At Radnor High, the mascot goes, but name and logo stay

Radnor High's Red Raider, last seen in 2011. Officials decided this week to banish the mascot from campus events.
Radnor High's Red Raider, last seen in 2011. Officials decided this week to banish the mascot from campus events. (Aspenphoto)
Posted: June 22, 2013

Has the Radnor Red Raider, the high school mascot with the oversize Native American feather headdress, really roamed the gridiron for the last time?

Radnor school officials insist they've buried the divisive issue of cultural sensitivity for good with a vote Tuesday making the Indian mascot persona non grata - "graduated," as principal Mark Schellenger diplomatically put it - at campus events.

But Villanova University sociology professor and parent Rick Eckstein countered that officials should do more - dropping the Red part of the name, the Indian logos that dot the campus, and the occasional war whoops from the band at Friday night football games.

"The school board has been waffling," Eckstein said Thursday.

While he said Radnor Middle School has become "an Indian-free zone" thanks to its principal, the school board will not issue a clear policy on the Native American motif.

"Principals and teachers have been operating under their own moral code because the official school code has not been dealt with," he said.

School officials insist that their policy is clear - but that the Red Raider nickname isn't changing, nor will they take down any of the "tasteful caricatures" of Indians at the school, district spokesman Michael Petitti said.

"The Red Raider name remains, the logos remain, the only thing that is being retired - said goodbye to - is the physical costumed mascot that rarely over the past few years was present at athletic events to begin with," he said.

This is the latest skirmish in a decade-old controversy that has now lasted longer than the French and Indian War - and with a less decisive outcome.

Much of the impetus has come from Eckstein, who teaches the sociology of sports.

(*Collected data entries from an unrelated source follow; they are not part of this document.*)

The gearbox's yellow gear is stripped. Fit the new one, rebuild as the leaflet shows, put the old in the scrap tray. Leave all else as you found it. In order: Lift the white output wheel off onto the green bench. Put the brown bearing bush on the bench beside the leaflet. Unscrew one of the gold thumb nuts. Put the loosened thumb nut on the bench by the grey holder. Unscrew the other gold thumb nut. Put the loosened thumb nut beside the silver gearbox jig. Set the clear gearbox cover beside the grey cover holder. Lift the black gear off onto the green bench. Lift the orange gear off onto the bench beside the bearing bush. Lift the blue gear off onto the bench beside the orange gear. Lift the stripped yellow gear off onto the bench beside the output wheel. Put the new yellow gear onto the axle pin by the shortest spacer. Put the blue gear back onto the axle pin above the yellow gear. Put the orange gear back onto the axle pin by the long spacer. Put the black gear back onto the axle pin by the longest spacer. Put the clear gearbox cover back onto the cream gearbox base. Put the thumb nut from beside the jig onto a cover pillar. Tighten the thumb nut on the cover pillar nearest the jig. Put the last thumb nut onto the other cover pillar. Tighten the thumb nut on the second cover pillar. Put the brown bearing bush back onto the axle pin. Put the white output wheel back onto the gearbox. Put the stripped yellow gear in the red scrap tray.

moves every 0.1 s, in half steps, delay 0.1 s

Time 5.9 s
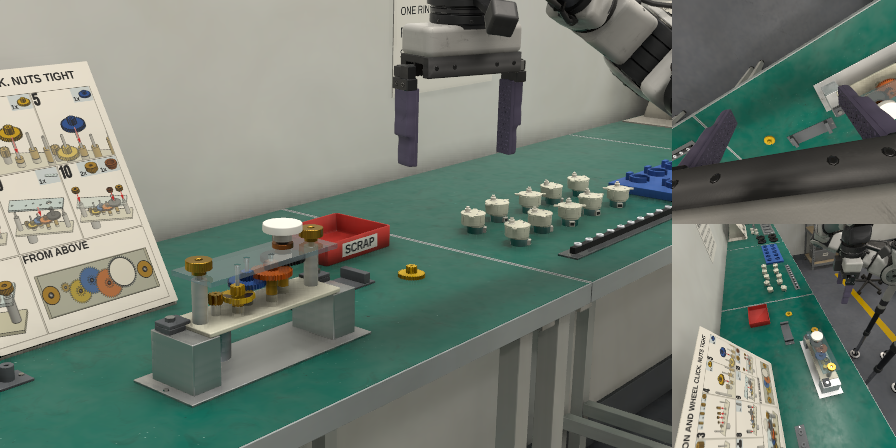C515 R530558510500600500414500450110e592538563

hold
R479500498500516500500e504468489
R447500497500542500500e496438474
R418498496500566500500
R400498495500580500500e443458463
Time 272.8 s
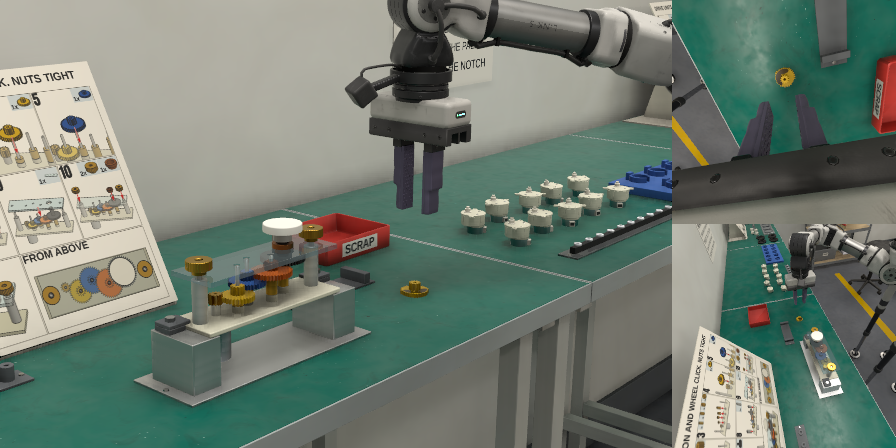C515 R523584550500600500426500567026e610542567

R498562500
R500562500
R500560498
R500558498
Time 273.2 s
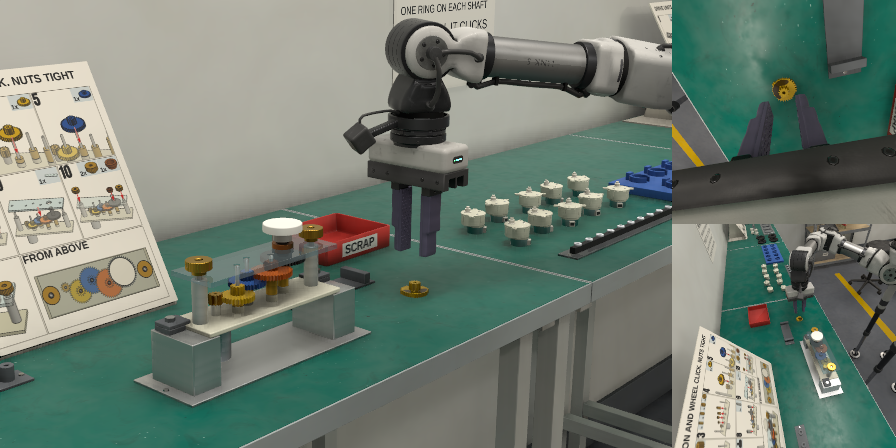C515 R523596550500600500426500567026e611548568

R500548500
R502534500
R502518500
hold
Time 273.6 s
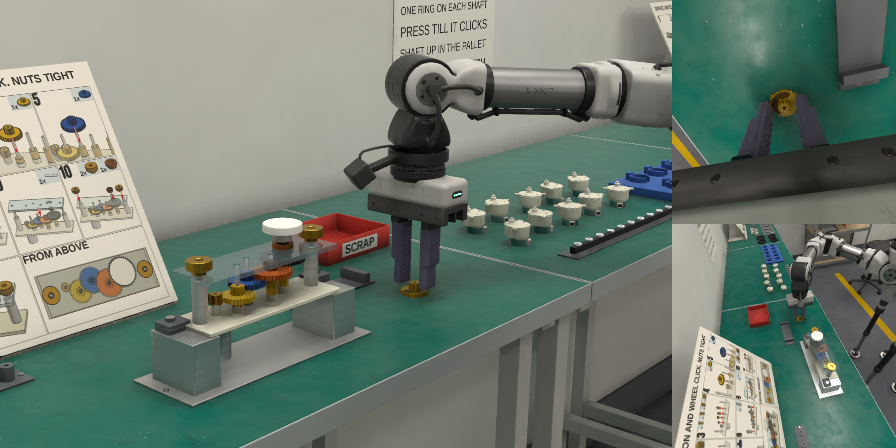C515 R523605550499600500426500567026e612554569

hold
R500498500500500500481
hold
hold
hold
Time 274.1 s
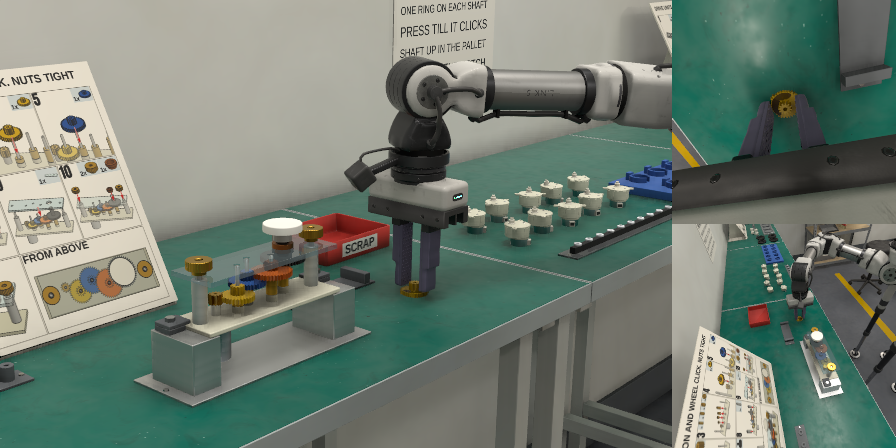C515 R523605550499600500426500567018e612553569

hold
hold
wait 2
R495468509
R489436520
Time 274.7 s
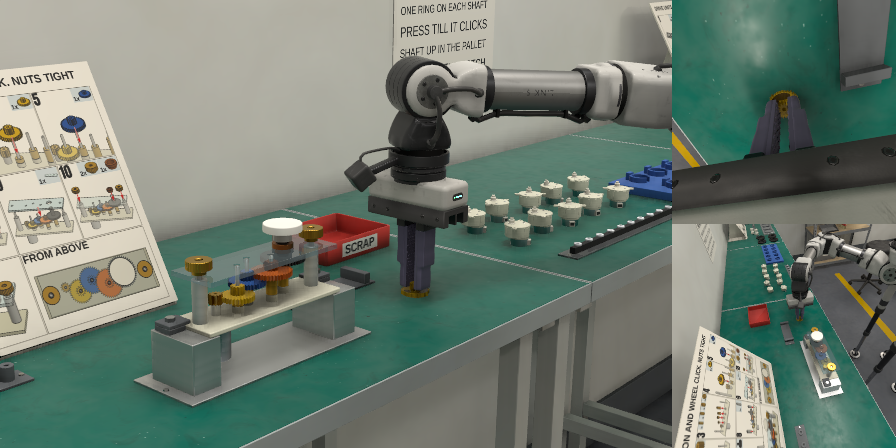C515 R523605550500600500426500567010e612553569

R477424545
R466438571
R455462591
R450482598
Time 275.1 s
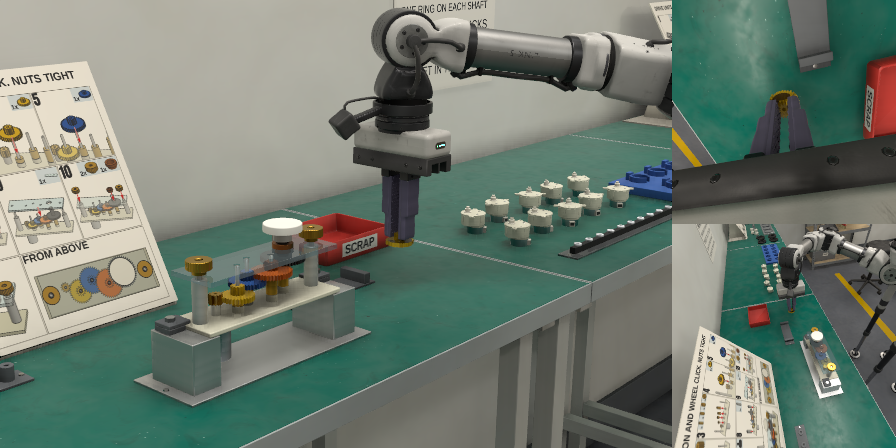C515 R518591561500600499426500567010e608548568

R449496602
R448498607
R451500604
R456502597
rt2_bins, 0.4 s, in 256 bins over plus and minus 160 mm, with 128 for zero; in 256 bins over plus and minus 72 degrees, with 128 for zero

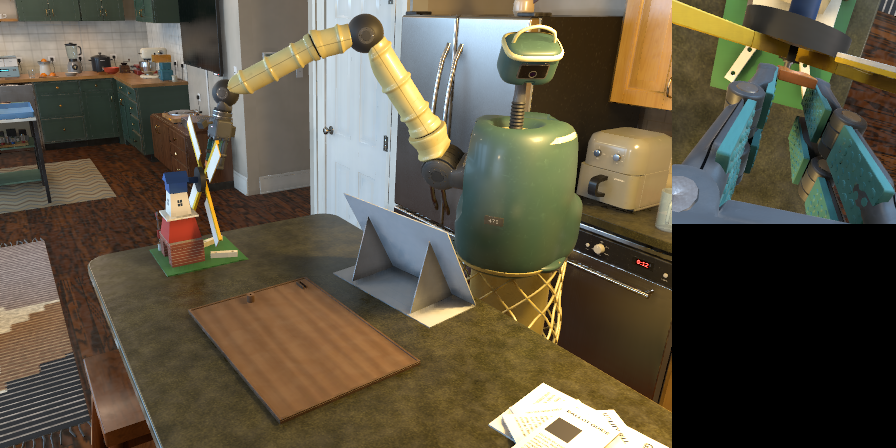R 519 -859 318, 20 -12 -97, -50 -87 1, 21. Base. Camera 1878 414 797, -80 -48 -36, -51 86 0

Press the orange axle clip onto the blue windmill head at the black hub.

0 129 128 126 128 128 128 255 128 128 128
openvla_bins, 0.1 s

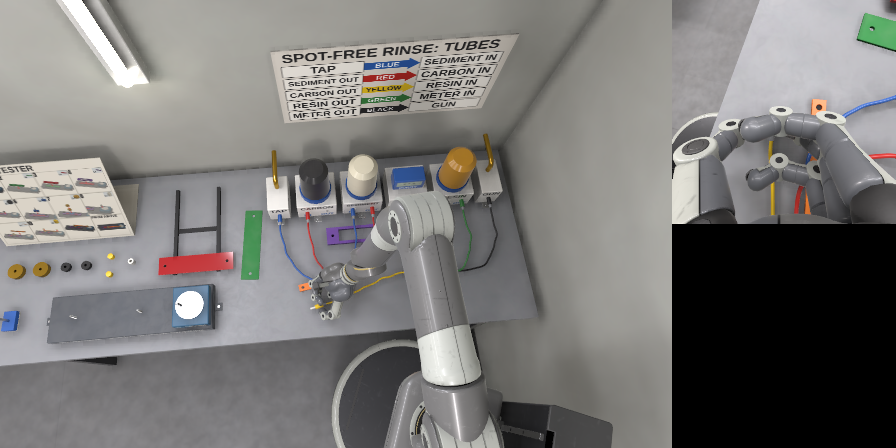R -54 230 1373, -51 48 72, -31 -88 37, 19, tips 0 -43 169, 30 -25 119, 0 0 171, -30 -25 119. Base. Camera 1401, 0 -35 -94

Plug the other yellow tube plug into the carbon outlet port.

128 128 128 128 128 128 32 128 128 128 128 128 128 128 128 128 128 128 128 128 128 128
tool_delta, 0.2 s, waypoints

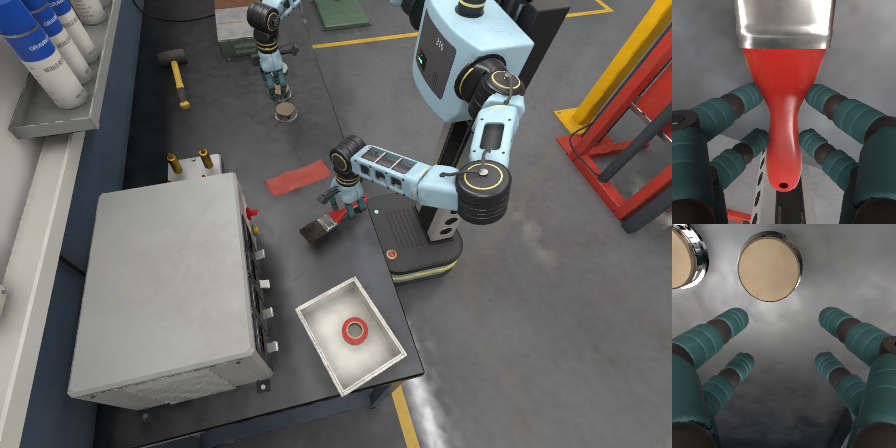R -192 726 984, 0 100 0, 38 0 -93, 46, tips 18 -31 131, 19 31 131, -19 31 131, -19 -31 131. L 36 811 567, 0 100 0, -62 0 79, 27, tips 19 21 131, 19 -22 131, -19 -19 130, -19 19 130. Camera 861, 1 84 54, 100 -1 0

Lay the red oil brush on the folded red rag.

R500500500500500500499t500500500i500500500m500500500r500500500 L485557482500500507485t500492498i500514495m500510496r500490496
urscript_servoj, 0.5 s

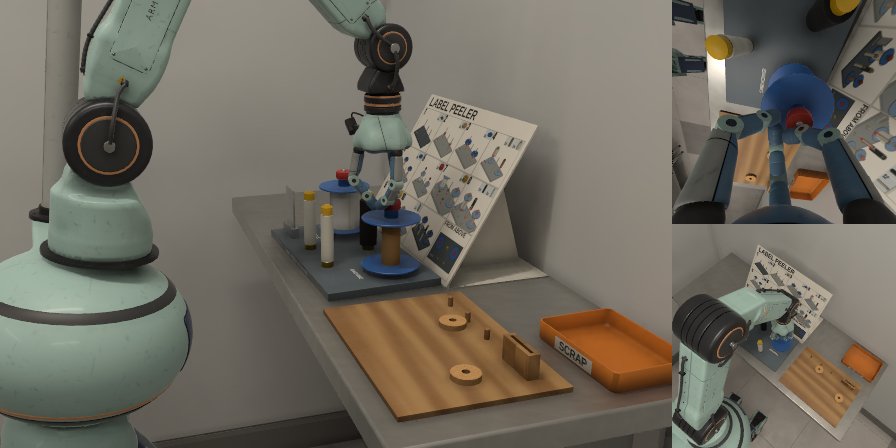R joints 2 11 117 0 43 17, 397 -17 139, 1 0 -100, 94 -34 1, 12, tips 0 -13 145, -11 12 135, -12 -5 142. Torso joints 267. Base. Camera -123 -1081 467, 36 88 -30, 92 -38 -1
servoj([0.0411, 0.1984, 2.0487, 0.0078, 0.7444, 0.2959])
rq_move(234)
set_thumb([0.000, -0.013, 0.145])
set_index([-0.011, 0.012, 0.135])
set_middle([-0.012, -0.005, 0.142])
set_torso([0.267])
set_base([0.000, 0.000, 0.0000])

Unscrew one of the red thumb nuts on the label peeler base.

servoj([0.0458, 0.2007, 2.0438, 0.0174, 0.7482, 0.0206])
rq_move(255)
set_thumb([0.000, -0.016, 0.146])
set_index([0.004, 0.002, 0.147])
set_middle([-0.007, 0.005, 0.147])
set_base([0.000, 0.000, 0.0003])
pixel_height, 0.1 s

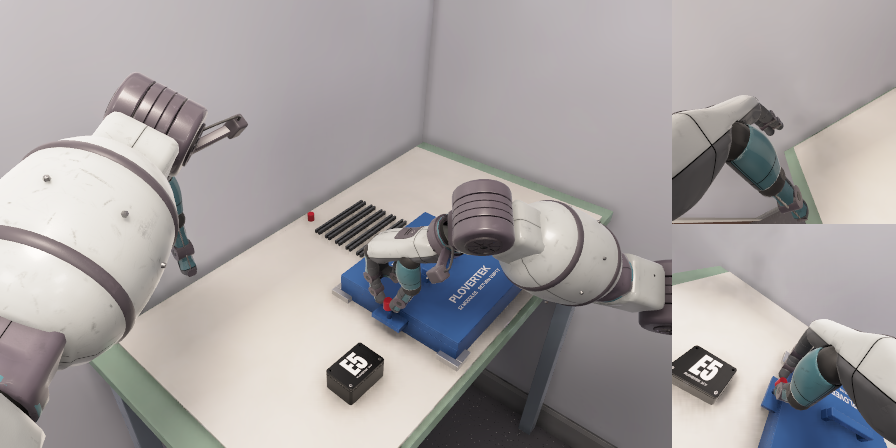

He has a daughter in eighth grade and another who graduated from Radnor High last week. A drum major in the marching band, she was offended and had to leave over the Indian tribal beats and war whoops in the third quarter of football games, he said.

Eckstein began lobbying the school board to ditch the Red Raider about 10 years ago, but his efforts intensified this year after an incident at the middle school in which a coach ordered shirts with an Indian logo, he said.

As a result, Eckstein spoke at a school board policy meeting in February and made a presentation to ninth graders.

"The theme of my presentation is, raiders is a negative word," Eckstein said. "If you want to be plunderers and killers, that's fine, but when you start associating that with specific cultural groups, that's when you get in trouble."

He even threw in a dig at Radnor's status as one of the state's most affluent districts. "I told them they should be Corporate Raiders, and the logo could be money sticking out of a suitcase."

Members on the policy committee aren't talking after speaking up for the school nickname at their meeting Tuesday, with board president Eric Zajac saying Radnor celebrated American Indians' respect for land and natural resources, as well as their character and strength.

For Eckstein, that doesn't come across in the cartoonish Indian painted on the football stadium.

The Radnor dispute comes as a national debate over Indian mascots is intensifying, touching one of the NFL's most iconic franchises, the Washington Redskins.

Last month, 10 members of Congress wrote to Redskins owner Dan Snyder and NFL commissioner Roger Goodell calling the name offensive and demanding a change. Snyder rebuffed the letter and Goodell agreed, writing that the Redskins' name was "a unifying force that stands for strength, courage, pride, and respect."

Just this year, several high schools banished their Indian-themed mascots and team names, but in Upstate New York and Idaho, school boards reversed course in the face of protests from angry parents and alumni who cited community tradition and accused administrators of political correctness run amok.

Locally, parent Donna Finn-Boyle, who said she is part Cherokee-Choctaw, has lobbied the Neshaminy district to drop its Redskins name with no success, while in recent years Ridley's Green Raiders stopped using an Indian logo in favor of a big green R. The logo for the Unionville High School Indians is a U with feathers through it.

In Radnor, district officials have strove to walk a tightrope between activists such as Eckstein and more tradition-minded alums.

"There's strong support within the school community . . . that we are the Raiders," said Pattie Booker, a school board member not on the policy committee. "It's not intended to be offensive to anybody, but it is our identity."

Petitti, the district spokesman, said the last time the Red Raider mascot showed up was at a November 2011 football game. That appearance was a manifestation of "student spirit" and not sanctioned by school officials, he said.

It was also students who came up with the new recommendation to retire the mascot.

"This was their decision," he said, adding, "We're sensitive to all cultures."